Mise à jour : Le dimanche 20 mars 2023, le Conseil fédéral a décidé, en recourant au droit d’urgence, de soutenir la vente du Crédit Suisse à l’UBS. Dans ce contexte, les dispositions to big to fail décrites dans cet article doivent être considérées comme inapplicables, bien qu’elles soient toujours juridiquement valables.

Lors de la crise financière de 2007/2008, l’UBS menaçait de sombrer. Le 16 octobre 2008, le président de la Confédération à l’époque, Pascal Couchepin, avait informé des mesures de sauvetage prises par la Confédération et la Banque Nationale Suisse (BNS) afin d’éviter un embrasement de l’ensemble de l’économie suisse.

Aujourd’hui, un scénario similaire n’est plus envisageable, après qu’une multitude de mesures aient été prises pour stabiliser la place financière suisse. Dans cet article, nous abordons les mesures prises et expliquons à partir de quand il y aurait des pertes pour les différentes parties prenantes et comment celles-ci seraient affectées en cas de faillite.

Dispositions Too-big-to-fail

L’UBS a été sauvée alors qu’à l’étranger, certains établissements financiers ont sombré dans la crise financière. La crise financière a pris une ampleur mondiale en raison des effets de contagion. La réponse à la crise a été l’introduction de nouvelles réglementations dans de nombreux pays afin de renforcer la sécurité et la stabilité du secteur financier. En Suisse, des dispositions dites “too big to fail” ont été introduites. Les prescriptions concrètes sont en grande partie reprises dans l’ordonnance sur les fonds propres (OFR), l’ordonnance sur les liquidités (OLiq), l’ordonnance de la FINMA sur l’insolvabilité bancaire (OIB-FINMA) ainsi que dans d’autres circulaires de la FINMA.

L’Autorité suisse de surveillance des marchés financiers (FINMA) répartit les banques en cinq catégories différentes, qui sont surveillées avec une intensité variable. La catégorisation s’effectue sur la base de critères mesurables tels que le total du bilan, les actifs sous gestion, les dépôts privilégiés et les fonds propres requis.

  • Catégorie 1 : Acteurs du marché très grands, importants et complexes. Risque très élevé.
  • Catégorie 2 : Acteurs du marché très importants et complexes. Risque élevé.
  • Catégorie 3 : Acteurs du marché importants et complexes. Risque important.
  • Catégorie 4 : Opérateurs de marché de taille moyenne. Risque moyen.
  • Catégorie 5 : Petits acteurs du marché. Risque faible.

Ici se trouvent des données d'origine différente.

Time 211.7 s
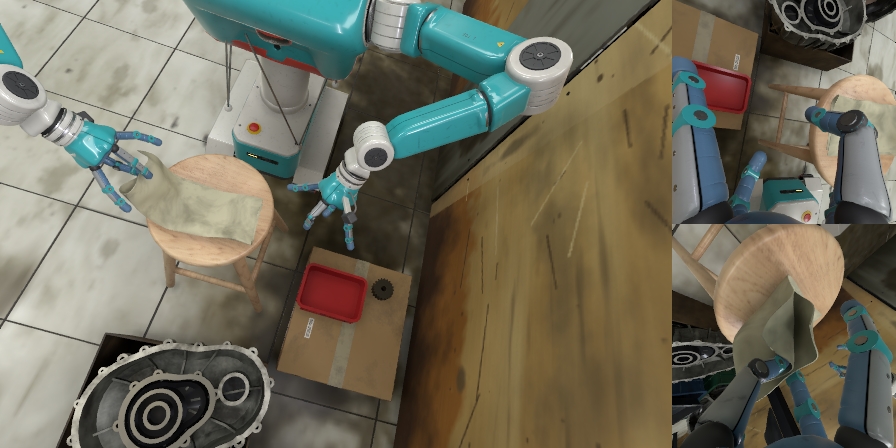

Les établissements financiers sont d’importance systémique lorsque leur défaillance porterait gravement atteinte à l’économie suisse et au système financier. Sont considérées comme banques d’importance systémique actives au niveau international l’UBS et le Credit Suisse, qui sont soumises aux exigences les plus strictes et à la plus grande intensité de surveillance (surveillance étroite et permanente). Sont considérées comme banques d’importance systémique à orientation nationale PostFinance, Raiffeisen et la Banque cantonale de Zurich.

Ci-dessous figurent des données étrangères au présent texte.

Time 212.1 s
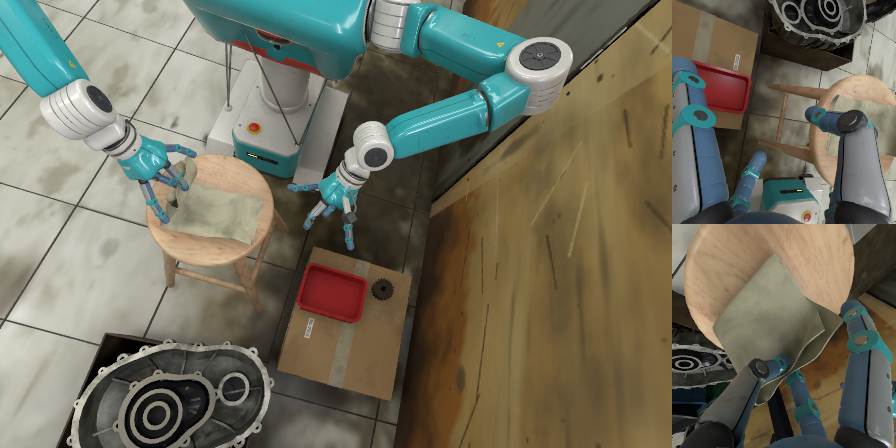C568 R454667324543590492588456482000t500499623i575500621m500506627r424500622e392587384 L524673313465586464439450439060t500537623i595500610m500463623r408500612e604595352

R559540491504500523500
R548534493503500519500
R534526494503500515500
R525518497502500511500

Planification de la récupération et de la résolution

Les grandes banques sont tenues d’élaborer des plans d’urgence afin qu’en cas de crise, les fonctions d’importance systémique puissent être maintenues sans interruption. Dans le contexte de la stabilisation en cas de crise, on parle de “recovery”. Des mesures telles que le renoncement aux distributions aux investisseurs et la réduction des bonus sont envisagées lorsque les affaires ne vont pas dans le bon sens. Des ventes partielles de secteurs d’activité, des conversions d’obligations lorsque les exigences en matière de capital ne sont pas atteintes et d’autres mesures entrent ensuite en ligne de compte comme mesures de stabilisation. Si toutes ces mesures ne suffisent pas, la FINMA intervient ou procède concrètement à la stabilisation et à la restructuration et/ou à la liquidation ordonnée d’une banque, ce que l’on appelle la résolution.

En tant que banques d’importance systémique, les grandes banques doivent soumettre des plans complets de redressement et de résolution à la FINMA, qui approuve ces plans d’urgence.

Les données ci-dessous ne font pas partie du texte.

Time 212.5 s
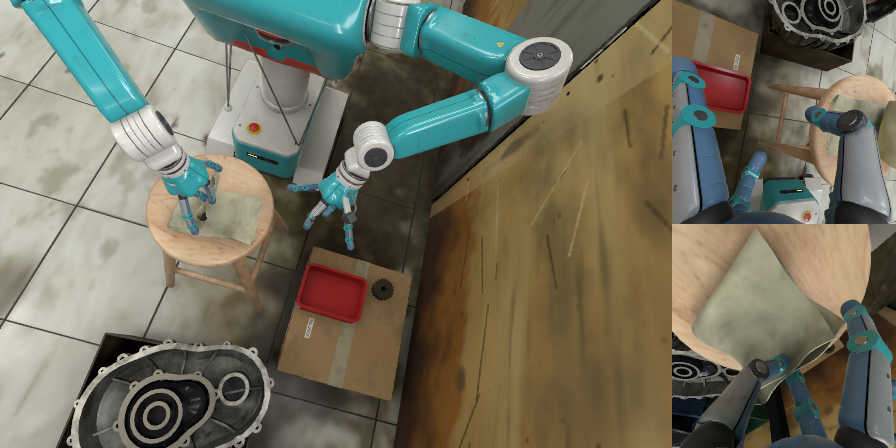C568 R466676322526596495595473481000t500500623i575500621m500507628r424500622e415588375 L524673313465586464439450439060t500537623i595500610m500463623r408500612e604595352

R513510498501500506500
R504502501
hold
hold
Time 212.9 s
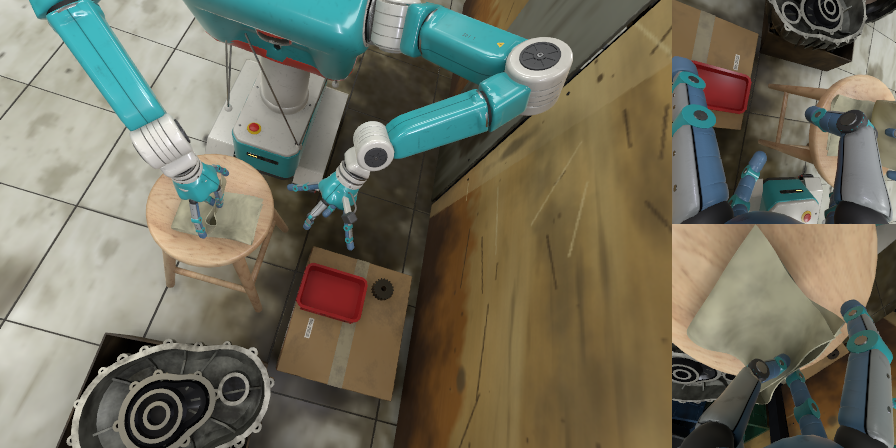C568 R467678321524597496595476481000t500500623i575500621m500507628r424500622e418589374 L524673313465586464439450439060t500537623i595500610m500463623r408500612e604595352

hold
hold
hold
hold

Que se passe-t-il en cas de crise liée au surendettement ?

Les notions de sous-bilan et de surendettement sont bien connues grâce à l’article 725 du Code des obligations (CO). Si une entreprise a utilisé plus de la moitié de ses fonds propres, des mesures d’assainissement doivent être prises. Si tous les fonds propres sont épuisés, on parle de surendettement et une faillite est difficilement évitable.

Les banques ont créé un instrument qui peut sauver un établissement financier en difficulté. En cas de crise, rares sont ceux qui sont prêts à continuer à mettre de l’argent à disposition sous forme de capital propre. La solution est ce que l’on appelle le capital convertible et les bail-in bonds. Cela signifie que les obligations en cours peuvent être converties en fonds propres en cas de crise. Il existe différentes catégories d’obligations qui peuvent être converties en capital-actions si les ratios définis ne sont pas atteints. Si les mesures d’assainissement et le capital convertible, qui est automatiquement converti lorsque les exigences en matière de capital ne sont pas atteintes, ne suffisent pas à remplir les exigences réglementaires (ratio de fonds propres de base CET 1), la FINMA intervient. On parle de “point of non-viability”, auquel une restructuration et/ou une liquidation ordonnée doit être effectuée par la FINMA.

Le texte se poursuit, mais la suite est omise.